The current ‘high input-high output’ nutrient management model based on homogeneous spread across the soil surface remains a key challenge in China's farming systems, resulting in diminished fertilizer use efficiency and increased environmental pollution. Localized placement of fertilizers (LPF) in the root zones of the crop has been proposed as a viable and practical approach to improve crop yield and ecological quality.

Objective

In this study, the impact of LPF on cereal productivity (wheat, rice, and maize), cumulative emissions of ammonia (NH₃) and nitrous oxide (N₂O), and economic benefits was evaluated, and the influence of management, climate and soil factors on response ratio was elucidated.

Methods

A meta-analysis approach was adopted (encompassing 85 field studies published between 2002 and 2023), and a random effects model was employed to assess the impact of LPF under various site-specific covariates. Furthermore, the findings of the meta-analysis were corroborated by field experiments across different provinces of China.

Results and conclusions

The meta-analysis revealed that LPF significantly improved the yields of the selected crops (13.62 %) and nitrogen recovery efficiency (REN) (33.09 %), while simultaneously reducing N₂O (17.37 %) and NH₃ emissions (60.14 %) compared to conventional surface application of fertilizers (CSA). Higher grain yield and REN were achieved at an optimal fertilization depth (FD) of 5–15 cm, while greater reductions in gaseous emissions were observed at depths exceeding 15 cm.
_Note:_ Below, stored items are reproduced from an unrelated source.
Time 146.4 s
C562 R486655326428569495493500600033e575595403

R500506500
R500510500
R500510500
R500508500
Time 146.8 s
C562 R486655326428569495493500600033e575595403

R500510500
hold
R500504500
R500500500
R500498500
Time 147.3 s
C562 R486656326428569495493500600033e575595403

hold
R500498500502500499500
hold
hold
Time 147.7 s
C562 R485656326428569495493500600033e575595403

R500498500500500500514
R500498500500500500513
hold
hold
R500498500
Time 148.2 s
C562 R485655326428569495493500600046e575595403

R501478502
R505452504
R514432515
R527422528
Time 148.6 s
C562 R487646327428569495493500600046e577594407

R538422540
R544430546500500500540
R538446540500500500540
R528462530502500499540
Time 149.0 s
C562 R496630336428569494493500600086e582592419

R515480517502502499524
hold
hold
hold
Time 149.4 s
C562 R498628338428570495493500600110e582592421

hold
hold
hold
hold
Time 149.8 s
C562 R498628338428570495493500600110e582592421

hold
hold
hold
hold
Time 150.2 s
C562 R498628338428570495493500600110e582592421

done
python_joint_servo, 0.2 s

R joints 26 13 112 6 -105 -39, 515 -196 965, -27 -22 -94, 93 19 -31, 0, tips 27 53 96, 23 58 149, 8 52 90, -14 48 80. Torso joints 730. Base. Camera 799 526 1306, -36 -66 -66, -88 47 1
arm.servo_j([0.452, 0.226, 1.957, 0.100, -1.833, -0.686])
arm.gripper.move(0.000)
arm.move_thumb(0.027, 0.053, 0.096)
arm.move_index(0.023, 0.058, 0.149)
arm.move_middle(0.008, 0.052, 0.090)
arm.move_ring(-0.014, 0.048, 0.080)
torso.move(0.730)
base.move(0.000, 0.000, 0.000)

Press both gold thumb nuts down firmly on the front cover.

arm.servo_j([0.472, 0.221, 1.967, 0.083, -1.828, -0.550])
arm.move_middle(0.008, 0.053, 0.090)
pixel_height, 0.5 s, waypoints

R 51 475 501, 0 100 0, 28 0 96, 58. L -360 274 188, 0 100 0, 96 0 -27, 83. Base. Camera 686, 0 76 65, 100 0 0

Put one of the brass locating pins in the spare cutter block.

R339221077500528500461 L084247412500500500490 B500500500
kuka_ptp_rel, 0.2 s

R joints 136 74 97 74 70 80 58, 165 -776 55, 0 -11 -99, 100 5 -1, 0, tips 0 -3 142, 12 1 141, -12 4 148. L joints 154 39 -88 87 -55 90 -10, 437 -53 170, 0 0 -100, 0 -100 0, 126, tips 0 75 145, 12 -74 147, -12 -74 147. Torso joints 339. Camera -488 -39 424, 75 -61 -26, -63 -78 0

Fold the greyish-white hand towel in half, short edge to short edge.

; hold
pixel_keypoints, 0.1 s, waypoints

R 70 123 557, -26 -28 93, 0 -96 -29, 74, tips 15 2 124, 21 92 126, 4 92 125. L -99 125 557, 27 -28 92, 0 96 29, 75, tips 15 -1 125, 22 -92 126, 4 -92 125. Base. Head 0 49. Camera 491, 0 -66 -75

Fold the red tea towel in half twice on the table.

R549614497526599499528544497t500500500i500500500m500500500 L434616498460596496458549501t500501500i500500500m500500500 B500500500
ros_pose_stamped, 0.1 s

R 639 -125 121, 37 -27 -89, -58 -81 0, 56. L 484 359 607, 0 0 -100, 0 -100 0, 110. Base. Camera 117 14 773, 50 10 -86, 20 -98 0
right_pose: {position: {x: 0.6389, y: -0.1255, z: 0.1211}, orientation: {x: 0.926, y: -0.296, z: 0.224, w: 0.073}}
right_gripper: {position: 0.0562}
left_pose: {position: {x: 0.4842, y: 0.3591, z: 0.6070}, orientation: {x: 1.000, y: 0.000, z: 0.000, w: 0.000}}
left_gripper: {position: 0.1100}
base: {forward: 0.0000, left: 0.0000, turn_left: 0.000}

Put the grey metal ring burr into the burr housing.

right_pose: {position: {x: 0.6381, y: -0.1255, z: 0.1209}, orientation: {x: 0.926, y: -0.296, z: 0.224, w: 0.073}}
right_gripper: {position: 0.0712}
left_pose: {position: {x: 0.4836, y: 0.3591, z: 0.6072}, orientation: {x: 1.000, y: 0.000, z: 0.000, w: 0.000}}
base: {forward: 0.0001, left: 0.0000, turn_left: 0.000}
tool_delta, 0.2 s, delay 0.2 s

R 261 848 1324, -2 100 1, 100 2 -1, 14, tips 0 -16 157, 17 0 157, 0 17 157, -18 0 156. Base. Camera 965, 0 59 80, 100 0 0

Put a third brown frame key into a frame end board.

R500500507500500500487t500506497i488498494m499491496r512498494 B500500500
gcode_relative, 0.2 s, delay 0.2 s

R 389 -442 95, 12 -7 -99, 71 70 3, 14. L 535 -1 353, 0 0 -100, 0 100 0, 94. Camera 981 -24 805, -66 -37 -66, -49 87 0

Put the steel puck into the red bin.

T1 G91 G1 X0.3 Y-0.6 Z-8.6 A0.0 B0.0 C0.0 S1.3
Field validation experiments showed that the localized application of N without topdressing increased the yields of maize (6.21 %), rice (34.63 %) and wheat (2.92 %) and the net economic benefits (26.01 %) compared to CSA. Thus, LPF could be an important fertilizer management strategy to address the trifecta of food security, environmental quality, and economic gains.

Significance

Our results provide novel insights and technical support in determining optimal FD and identifying several site-specific covariates affecting the efficacy of LPF. It suggests avenues for further action research and collaborations among agricultural scientists and product designers on the development of farmer-friendly fertilizer applicators and appropriate fertilizer products.

查看原文本刊更多论文

中国集约化谷物生产系统中局部施肥的农艺、环境和经济效益综合评价

当前基于土壤表面均匀分布的“高投入高产出”养分管理模式仍然是中国农业系统面临的一个关键挑战，导致肥料利用效率下降和环境污染加剧。作物根区局部施肥是提高作物产量和生态品质的一种可行可行的方法。目的评价低通量土壤对小麦、水稻和玉米产量、氨（NH3）和氧化亚氮（N2O）累积排放和经济效益的影响，并分析管理、气候和土壤等因素对响应比的影响。方法采用荟萃分析方法（包括2002年至2023年间发表的85项实地研究），并采用随机效应模型评估不同地点特定协变量下LPF的影响。此外，meta分析的结果在中国不同省份的实地实验中得到了证实。结果与结论荟萃分析显示，与常规的地表施肥相比，低磷化肥显著提高了所选作物的产量（13.62%）和氮素回收效率（REN）（33.09%），同时减少了N2O（17.37%）和NH3排放（60.14%）。在5 ~ 15 cm的最佳施肥深度（FD）下，籽粒产量和REN均较高，而在超过15 cm的施肥深度下，气体排放量减少幅度较大。田间验证试验结果表明，局部施氮不追肥比玉米增产6.21%，水稻增产34.63%，小麦增产2.92%，净经济效益提高26.01%。因此，LPF可以成为解决粮食安全、环境质量和经济收益三重问题的重要肥料管理策略。我们的研究结果为确定最佳FD和确定影响LPF疗效的几个位点特异性协变量提供了新的见解和技术支持。它为农业科学家和产品设计者在开发农民友好型施肥机和适当的肥料产品方面进一步开展行动研究和合作提供了途径。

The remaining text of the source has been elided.